Years And Years: Stephen achieves some sort of redemption

3. There is essential good in all people

The death of his brother still haunts Stephen and despite him losing everything else in his life this is what consumes him. As we mentioned after episode four, it is part of what led him down the path of betraying Viktor. However, as Celeste, Edith and Bethany are planning the downfall of the Erstwhile sites (all while still protecting Stephen), he has been planning on releasing the information himself and then taking his own life. This is not to be his final act though and in turning the gun on Woody and taking the fall for the leak of info he achieves some level of redemption. Was he a bad man? Maybe. Was he a coward? Yes definitely. Was he weak and vulnerable and grieving deeply for his brother? Yes, all of those, but in the end he does find the strength to fight back and do the right thing, like the rest of his family.


Years And Years: where is Viv Rook?

4. What has become of Viv Rook?

So ends the reign of the Four Star party, a corrupt regime, toppled by the people who voted it in. So what next? “An even bigger monster is waking up inside its cage,” says Edith quoting the powerhouse that is granny Muriel. “Beware the jokers and the tricksters and the clowns,” says Muriel, “They will laugh us all to hell.” BoJo, we’re watching you.

But the conspiracy theory hinted at in episode four – that there is a “they” secretly controlling things behind the scenes, is elaborated upon when we find that a (pretty poor) lookalike has taken Viv’s place in prison. So, what does this mean for the future of politics? Is it so broken that we can never truly trust whoever is in power? And who then, is behind it all? The Russians? A shadowy Bond-like organisation of super-criminals?
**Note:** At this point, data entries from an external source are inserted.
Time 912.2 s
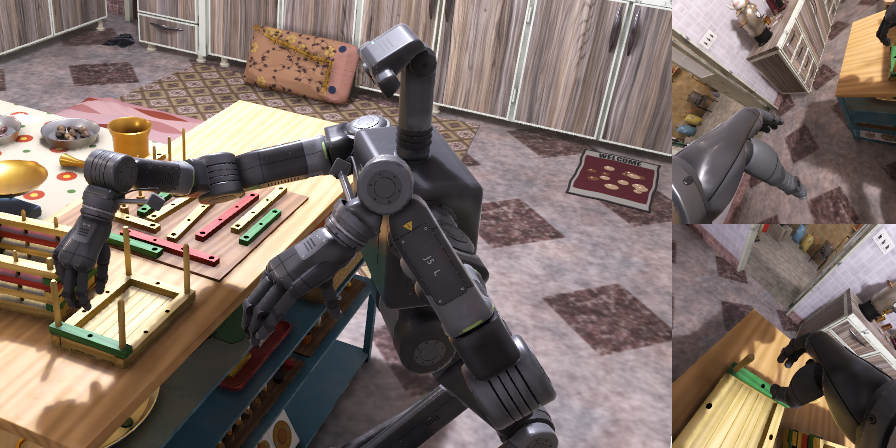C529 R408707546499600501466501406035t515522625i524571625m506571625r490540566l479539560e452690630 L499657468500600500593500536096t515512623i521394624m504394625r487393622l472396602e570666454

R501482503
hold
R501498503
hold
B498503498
Aliens running a planetary version of The Sims? Wherever she is in the world, Edith is determined to find Vivienne and get some answers. That seems eminently possible since…
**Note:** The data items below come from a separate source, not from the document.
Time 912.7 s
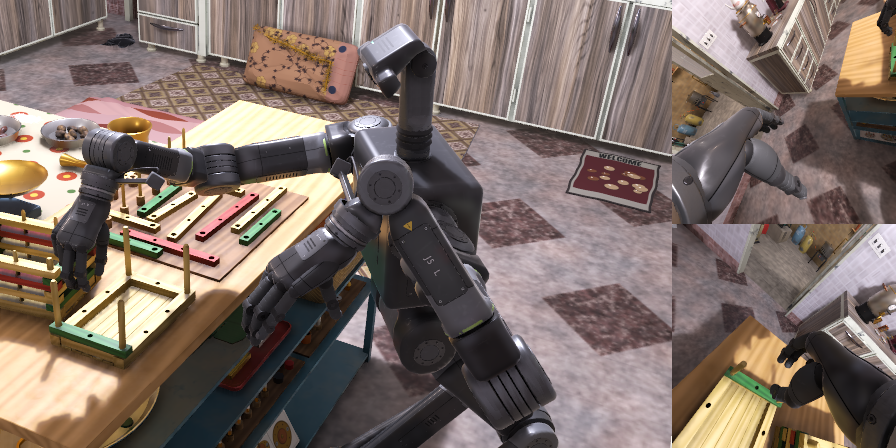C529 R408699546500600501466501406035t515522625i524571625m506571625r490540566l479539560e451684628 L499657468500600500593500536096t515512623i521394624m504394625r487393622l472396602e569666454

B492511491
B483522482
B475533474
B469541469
Years And Years: Edith has become a folk hero

5. Edith now appears to be some sort of god?

By the year 2034, Edith is a national hero and the first to have her consciousness put into the machine, a brand new form of life, one that can see all and has cheated death. That sounds pretty omnipotent to us. In Yuval Noah Harari’s recent bestseller Sapiens A Brief History Of Humankind, he cautions on the dangers of our development into “Self-made gods with only the laws of physics to keep us company, we are accountable to no one.”

But in Edith we have hope. If she is some sort of god, she trusts that whatever she is, she is more than just the sum of all the code, all the facts, she is Love. If that’s the next stage of the evolution of the human race then that’s a pretty good place to start. 
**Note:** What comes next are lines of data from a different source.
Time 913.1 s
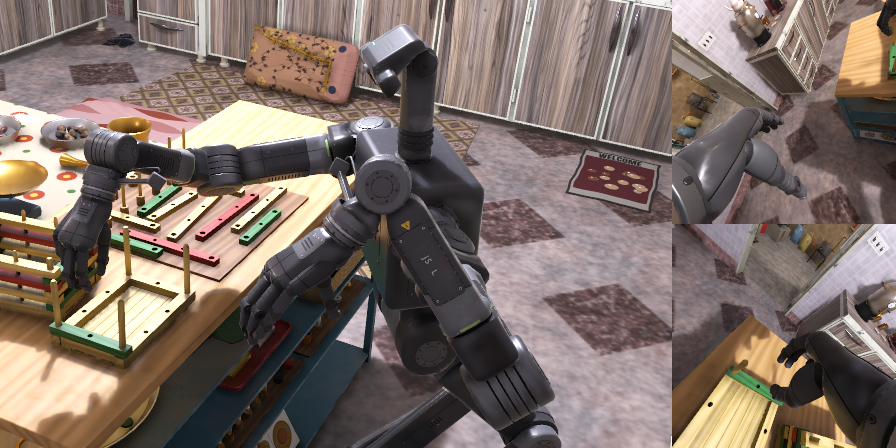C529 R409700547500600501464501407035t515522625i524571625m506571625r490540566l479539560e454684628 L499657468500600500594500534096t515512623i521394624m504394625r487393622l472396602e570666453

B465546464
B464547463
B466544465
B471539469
So, why was Years And Years so effective?

The show was, at its heart, a kitchen sink drama about a normal family negotiating its way through turbulent times. What made it so chilling, so effecting and so terrifying was the ease at which we can extrapolate current events – climate change, Brexit uncertainty, the rise of populism – into the vision of chaos the show presented us with. The news bulletins proclaiming the end of the BBC and an outbreak of deadly monkey-flu were scary enough, but perhaps more unnerving were the commonplace pieces of chatter between the Lyons’s that you only seem to overhear, the reality of daily life underneath the clamouring headlines: there’s no more chocolate. Food banks have closed down. A bottle of wine costs 56 quid. Sorry, a bottle of wine costs what?!

But there is plenty to take, even just from this last episode – starvation might be wiped out by our new chestnut-tasting agitated bacteria, being trans is just a part of everyday life and Viktor finally comes home to a family who loves him.

Because essentially the Lyons family are just doing what we are all trying to do, what all our families have been trying to do for centuries. Whether that’s dodging plague rats in medieval times, avoiding having your fingers chopped off in a Spinning Jenny during the industrial revolution or taking 11 jobs in order to negotiate the gig economy, the aim is basically the same. It’s not an animal survival instinct, it’s much more human than that. It’s called muddling through. We’re all just trying to muddle through. And muddle through we will.